But enough about that, we loved our time in Poland so much so that Joel and I have made a deal that should we be able to retire to Poland he will change his name to Szakiel 😊

We started off in the far north east of Poland, staying in a town called Olsztyn. We were there to see the Wolf's Lair - Hitler's bunker system hidden deep in the forests. The area is amazing, and gives quite an insight into the minds of those who based themselves there. While there were comfortable houses and eating/relaxation quarters, the main sights that are left are the huge bunkers with walls up to 10 metres thick of steel reinforced concrete!!

To stop the Russians from being
Sticks...Sticks...Sticks...

It is a tradition to leave a stick to help hold the wall up...
able to use the bunkers after the war, the Germans took great care to destroy them as they were retreating out of eastern Poland back to Germany. So really what is left are the remains of the bunkers and piles of massive pieces of concrete.

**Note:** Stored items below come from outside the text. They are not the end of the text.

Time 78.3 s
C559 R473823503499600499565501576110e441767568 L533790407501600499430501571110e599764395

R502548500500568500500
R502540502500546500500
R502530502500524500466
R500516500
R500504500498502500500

Some of the bunkers did remain in tact and we were able to walk a little way inside them. Very small, very dark and very damp. But I guess if you were expecting to be bombed into oblivion they could give you some comfort that 10m of concrete may protect you...???

But they were a very cleverly designed system with grass, plants and trees planted on top of them to try to hide them from the sight of planes looking for them, and all of the roads and open spaces were also covered with camouflage cloth. The strange part about the history is that it is fairly certain that both the Allies and the Russians knew exactly where the bunkers were, their layout, design and how to get in. But they were never attacked. There are reports of spies posing as steel manufacturers offering to supply the construction of the bunkers, female spies coming to entertain troops and once found, also being let go.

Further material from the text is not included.